Wave Function Collapse as Lazy Rendering

Quantum mechanics' famous wave-function collapse — whereby a particle behaves as a probability wave until observed — is described in AETRYS as a consequence of frustum culling and lazy rendering:

"Why render a dense, three-dimensional object with full collisions in a closed room where no player was present? Better to keep it as a simplified, mathematical wave equation. Only when a conscious user — an observer — directed their gaze there, did the system compile the wave into a solid voxel in a fraction of a second."

This is the AETRYS explanation for the double-slit experiment: the reality engine saves processing power by maintaining unmeasured particles as probability waves. Quantum reality is an optimized graphics engine, conserving watts of energy for Yaldabaoth's central processor.

James Gates and Self-Correcting Codes in Supersymmetry

AETRYS also references theoretical physicist James Gates, who discovered self-correcting computer codes embedded in the equations of supersymmetry and superstring theory — codes identical to those used in web browsers for error correction in data transmission. In the AETRYS world, this is cited as evidence that the physical constants taught at the APEX-CORE Telemetry Institute as "eternal laws of nature" are in fact software — the code of a lazy developer optimizing CPU usage.

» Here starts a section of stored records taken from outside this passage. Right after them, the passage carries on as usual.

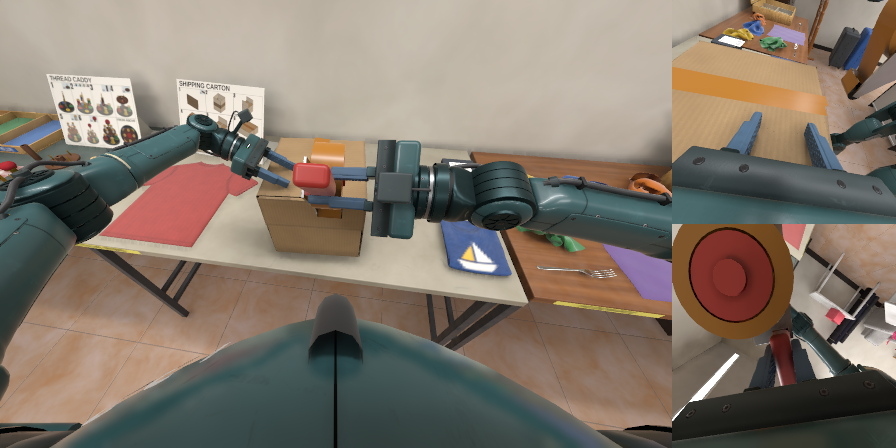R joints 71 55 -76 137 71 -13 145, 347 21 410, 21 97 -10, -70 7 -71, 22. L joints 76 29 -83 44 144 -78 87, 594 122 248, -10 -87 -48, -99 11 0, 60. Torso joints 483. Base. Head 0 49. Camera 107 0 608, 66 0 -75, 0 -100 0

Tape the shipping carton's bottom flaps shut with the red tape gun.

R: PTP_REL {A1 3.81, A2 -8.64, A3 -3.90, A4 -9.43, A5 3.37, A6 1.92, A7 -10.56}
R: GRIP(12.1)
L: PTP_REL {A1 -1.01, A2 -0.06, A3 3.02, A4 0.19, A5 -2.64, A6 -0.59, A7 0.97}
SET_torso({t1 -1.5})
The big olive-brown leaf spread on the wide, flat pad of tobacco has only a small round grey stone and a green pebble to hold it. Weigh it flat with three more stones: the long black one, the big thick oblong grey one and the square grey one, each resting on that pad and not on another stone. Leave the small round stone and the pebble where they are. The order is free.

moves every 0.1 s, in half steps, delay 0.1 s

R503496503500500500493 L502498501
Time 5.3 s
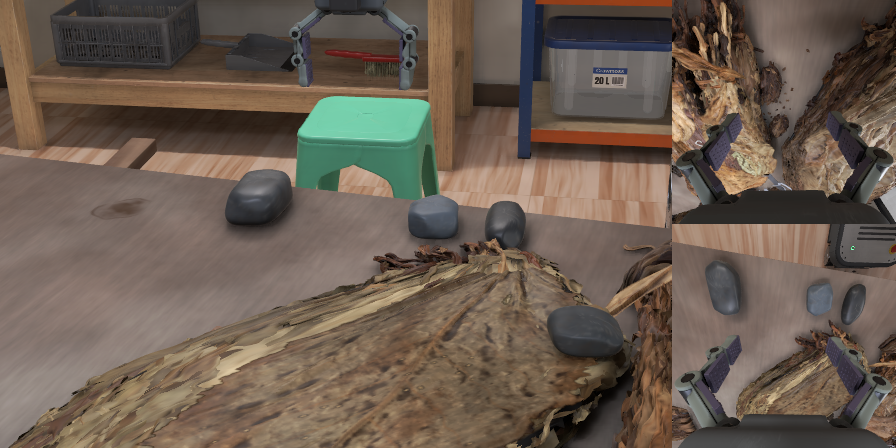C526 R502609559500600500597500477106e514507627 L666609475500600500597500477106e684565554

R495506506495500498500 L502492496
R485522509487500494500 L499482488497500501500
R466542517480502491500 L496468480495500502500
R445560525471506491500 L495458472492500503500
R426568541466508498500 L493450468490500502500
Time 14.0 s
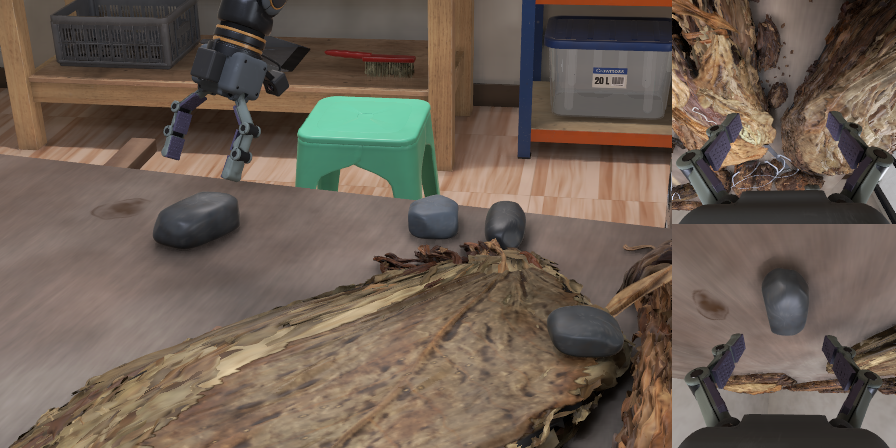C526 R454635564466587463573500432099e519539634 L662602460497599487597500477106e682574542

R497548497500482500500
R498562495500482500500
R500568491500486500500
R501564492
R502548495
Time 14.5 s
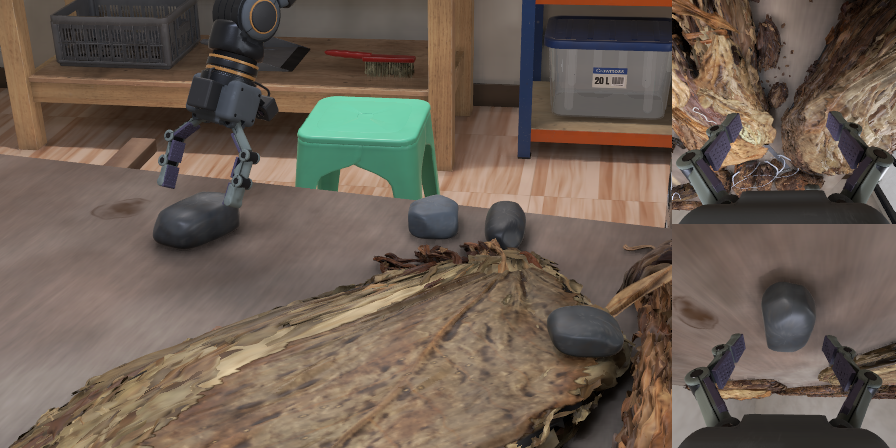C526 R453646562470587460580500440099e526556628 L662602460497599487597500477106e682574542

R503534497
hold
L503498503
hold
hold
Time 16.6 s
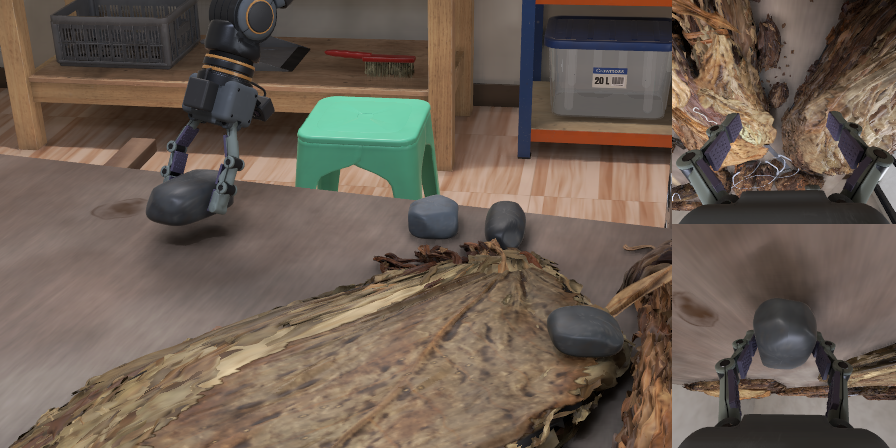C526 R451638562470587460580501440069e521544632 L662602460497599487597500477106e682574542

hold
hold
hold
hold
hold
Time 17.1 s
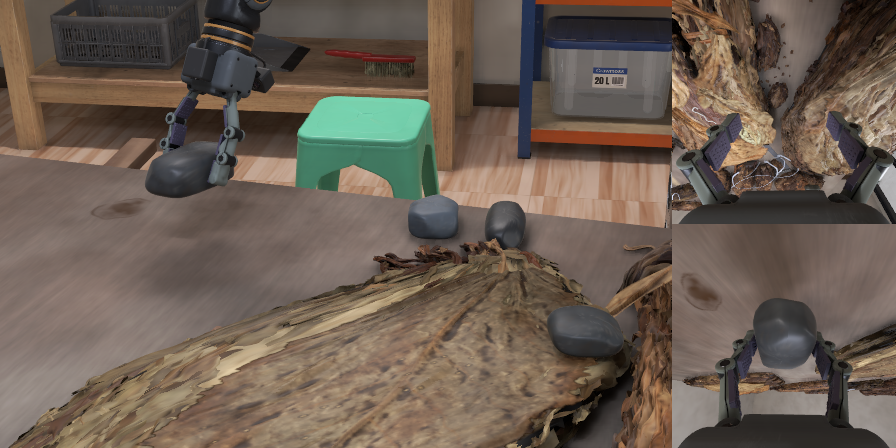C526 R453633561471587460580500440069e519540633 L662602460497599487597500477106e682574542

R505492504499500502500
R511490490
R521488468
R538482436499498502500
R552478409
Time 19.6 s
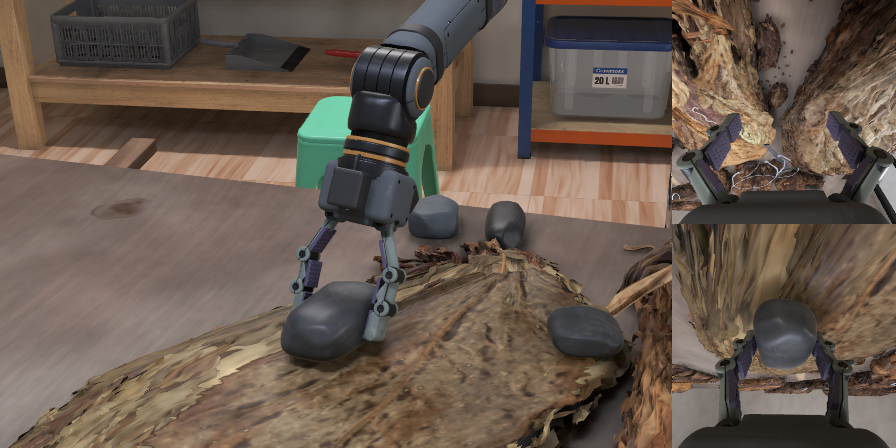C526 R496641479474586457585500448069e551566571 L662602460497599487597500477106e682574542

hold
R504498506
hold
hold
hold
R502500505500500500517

Summary Table: Quantum Constants as Simulation Parameters

Physical Constant / PhenomenonAETRYS InterpretationSource
Planck's constant (h)Minimum rendering grid resolution (voxel size)Novel, Chapter 1
Speed of light (c)Data bus frequency limit of the simulation processorNovel, Chapter 1
Heisenberg uncertainty principleRegister bit shortage; cannot store two variables beyond grid precisionNovel, Chapter 1
Wave function collapseLazy rendering / frustum culling by the graphics engineNovel, Chapter 1
Self-correcting codes (Gates)Error-correcting software embedded in physical law equationsNovel, Chapter 1
Planck's lengthMinimum coordinate step; sub-Planck movement causes rounding errorCanon, World Rules

Scientific Plausibility and Fictional Extrapolation

AETRYS does not claim these interpretations are factually correct physics. Instead, it uses them as a rigorous internal world-building logic. By grounding the simulation hypothesis in actual scientific language — Planck's constant, Heisenberg's principle, Gates' error-correcting codes — the story occupies a unique space between hard science fiction and philosophical speculation, making it directly relevant to contemporary discussions about the simulation hypothesis, digital physics, and the nature of consciousness.

The simulation hypothesis has been seriously discussed by philosophers and physicists including Nick Bostrom, Silas Beane, and Zohreh Davoudi, who proposed experiments to detect computational artifacts in the cosmic ray spectrum. AETRYS translates this academic discourse into visceral narrative, giving the abstraction a human face — a street hacker in a decayed megapolis who can see the wireframe beneath the world.